Is there a mechaism already built into KNIME to extract a fixed sample size from a table by class column? I want to go through a table with a column that describes a number of class and select 50 samples from each class leaving the rest, regarless of the total class size, to pass through to the output. I can do this with a stack of Row Splitter/Partitioning nodes, but it is definetly a brute force method. Thanks!
At first thought, if the class column has roughly an equal number of examples of each class, then you can use the stratified sampling option in the Partitioning node, and select the class column.
So if you have 3 classes in which there are roughly a 1/3 of each class, then you can choose stratified sampling, and in the absolute box select 150. This will then give approximately 50 of each class in the output. Is this any use ?
Basically the definition of stratified sampling, is that it maintains the class distribution in the output to that of the input. Hence if the input is 1:1:1, then the output will be 1:1:1 of classes.
Hope it makes sense,
You can also do it exactly as well, even if the classes are not evenly distributed, but it is a little more complex to do.

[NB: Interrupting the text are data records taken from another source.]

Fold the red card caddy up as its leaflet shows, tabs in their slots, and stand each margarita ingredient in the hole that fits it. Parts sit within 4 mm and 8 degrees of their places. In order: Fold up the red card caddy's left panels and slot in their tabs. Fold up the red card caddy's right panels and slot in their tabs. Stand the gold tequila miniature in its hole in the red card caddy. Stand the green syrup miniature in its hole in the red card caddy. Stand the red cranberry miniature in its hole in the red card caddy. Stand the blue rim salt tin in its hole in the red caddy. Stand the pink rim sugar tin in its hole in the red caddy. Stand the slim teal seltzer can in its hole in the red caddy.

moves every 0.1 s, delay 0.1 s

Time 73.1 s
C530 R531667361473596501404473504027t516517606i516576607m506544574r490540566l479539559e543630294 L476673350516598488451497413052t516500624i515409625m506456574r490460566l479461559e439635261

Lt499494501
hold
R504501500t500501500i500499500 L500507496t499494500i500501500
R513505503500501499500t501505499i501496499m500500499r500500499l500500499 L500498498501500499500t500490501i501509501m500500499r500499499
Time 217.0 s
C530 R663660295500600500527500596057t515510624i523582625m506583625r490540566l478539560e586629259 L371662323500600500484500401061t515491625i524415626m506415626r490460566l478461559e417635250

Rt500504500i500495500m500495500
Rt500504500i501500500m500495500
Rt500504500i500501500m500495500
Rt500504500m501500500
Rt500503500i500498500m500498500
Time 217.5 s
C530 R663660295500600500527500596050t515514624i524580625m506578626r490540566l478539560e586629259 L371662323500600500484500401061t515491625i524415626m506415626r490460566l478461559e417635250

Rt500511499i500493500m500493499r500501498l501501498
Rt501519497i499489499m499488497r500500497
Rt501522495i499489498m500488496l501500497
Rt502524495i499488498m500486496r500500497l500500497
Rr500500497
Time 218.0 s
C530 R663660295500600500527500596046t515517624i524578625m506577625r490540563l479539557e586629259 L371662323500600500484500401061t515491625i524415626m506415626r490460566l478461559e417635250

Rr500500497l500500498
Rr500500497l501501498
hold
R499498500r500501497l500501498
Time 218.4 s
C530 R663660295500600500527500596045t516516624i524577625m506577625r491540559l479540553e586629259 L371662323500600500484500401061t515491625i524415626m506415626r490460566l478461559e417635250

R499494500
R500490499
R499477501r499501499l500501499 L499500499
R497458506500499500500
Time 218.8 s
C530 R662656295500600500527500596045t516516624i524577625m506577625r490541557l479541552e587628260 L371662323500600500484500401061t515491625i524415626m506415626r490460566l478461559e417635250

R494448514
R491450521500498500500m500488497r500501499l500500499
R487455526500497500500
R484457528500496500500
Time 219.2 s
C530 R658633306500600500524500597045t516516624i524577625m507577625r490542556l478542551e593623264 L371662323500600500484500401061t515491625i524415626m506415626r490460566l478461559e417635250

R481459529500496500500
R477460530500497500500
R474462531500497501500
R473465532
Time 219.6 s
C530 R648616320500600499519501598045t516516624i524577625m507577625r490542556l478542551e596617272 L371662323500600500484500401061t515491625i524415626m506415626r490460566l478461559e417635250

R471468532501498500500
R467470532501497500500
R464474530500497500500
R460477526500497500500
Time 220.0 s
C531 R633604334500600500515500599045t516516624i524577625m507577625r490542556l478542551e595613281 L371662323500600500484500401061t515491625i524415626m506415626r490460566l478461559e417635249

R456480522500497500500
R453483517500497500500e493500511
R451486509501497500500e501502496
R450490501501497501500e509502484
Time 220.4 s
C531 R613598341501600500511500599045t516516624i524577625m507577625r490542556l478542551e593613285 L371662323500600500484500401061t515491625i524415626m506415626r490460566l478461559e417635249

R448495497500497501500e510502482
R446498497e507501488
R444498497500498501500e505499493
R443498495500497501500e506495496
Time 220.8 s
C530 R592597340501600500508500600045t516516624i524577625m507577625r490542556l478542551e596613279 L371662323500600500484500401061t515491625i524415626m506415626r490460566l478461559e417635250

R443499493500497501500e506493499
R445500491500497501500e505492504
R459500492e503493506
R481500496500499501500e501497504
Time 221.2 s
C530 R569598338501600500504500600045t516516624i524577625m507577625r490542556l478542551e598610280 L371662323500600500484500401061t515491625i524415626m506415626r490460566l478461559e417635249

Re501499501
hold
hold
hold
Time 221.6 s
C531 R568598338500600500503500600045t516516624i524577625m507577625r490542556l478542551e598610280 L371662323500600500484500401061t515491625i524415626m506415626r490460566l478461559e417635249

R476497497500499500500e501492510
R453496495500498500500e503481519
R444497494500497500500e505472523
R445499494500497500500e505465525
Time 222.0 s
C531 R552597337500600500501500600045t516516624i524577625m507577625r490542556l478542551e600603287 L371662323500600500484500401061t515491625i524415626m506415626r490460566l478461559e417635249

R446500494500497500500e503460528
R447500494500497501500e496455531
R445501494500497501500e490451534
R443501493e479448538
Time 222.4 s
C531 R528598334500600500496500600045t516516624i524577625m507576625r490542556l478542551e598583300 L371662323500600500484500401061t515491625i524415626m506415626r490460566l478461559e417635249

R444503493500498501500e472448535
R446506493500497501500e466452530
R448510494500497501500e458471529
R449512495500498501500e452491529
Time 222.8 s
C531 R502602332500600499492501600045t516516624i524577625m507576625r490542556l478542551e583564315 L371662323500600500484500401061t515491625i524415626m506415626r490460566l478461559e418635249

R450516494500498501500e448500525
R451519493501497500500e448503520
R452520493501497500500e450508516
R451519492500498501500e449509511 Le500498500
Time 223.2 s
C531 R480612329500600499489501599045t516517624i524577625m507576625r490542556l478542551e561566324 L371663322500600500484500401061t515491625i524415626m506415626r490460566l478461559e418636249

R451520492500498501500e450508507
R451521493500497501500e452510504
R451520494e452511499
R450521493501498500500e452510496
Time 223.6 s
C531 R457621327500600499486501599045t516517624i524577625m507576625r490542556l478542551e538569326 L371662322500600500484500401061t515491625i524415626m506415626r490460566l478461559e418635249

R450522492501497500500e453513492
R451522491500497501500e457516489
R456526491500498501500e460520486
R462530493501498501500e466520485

Firstly, take a GroupBy node and connect it to your data, now Group on the Class column, now connect GroupBy node to a TableRow to Variable Loop Start, and now connect the variable out-port to an Inject Variables node in-port. Now also connect your data to the other in-port of the Inject Variables node.
Now add a Row Filter node after the Inject Variables node, and choose the variable column name from the Pattern box in the flow variables tab (or select it from the little button to the right of the pattern box in the main filter criteria tab). Now connect Row Sampling node, select 50 in absolute and to draw randomly, and finally finish this with a Loop End node.
Hope this makes sense,
Yepp, that should work. In v2.4 we will add an "Equal Size Sampling" node -- that will make it a bit easier.
Well if the class is not nominal, but you have discrete integers as classes then use the "number to string" node to enable stratified sampling with your class. If the clas is numeric use the automatic binner node, convert to string if required and use row sampling again!
Thanks! Your second reply, richards99, is exactly what I was looking for. Well explained. I'm looking forward to the "Equal Size Sampling" in 2.4.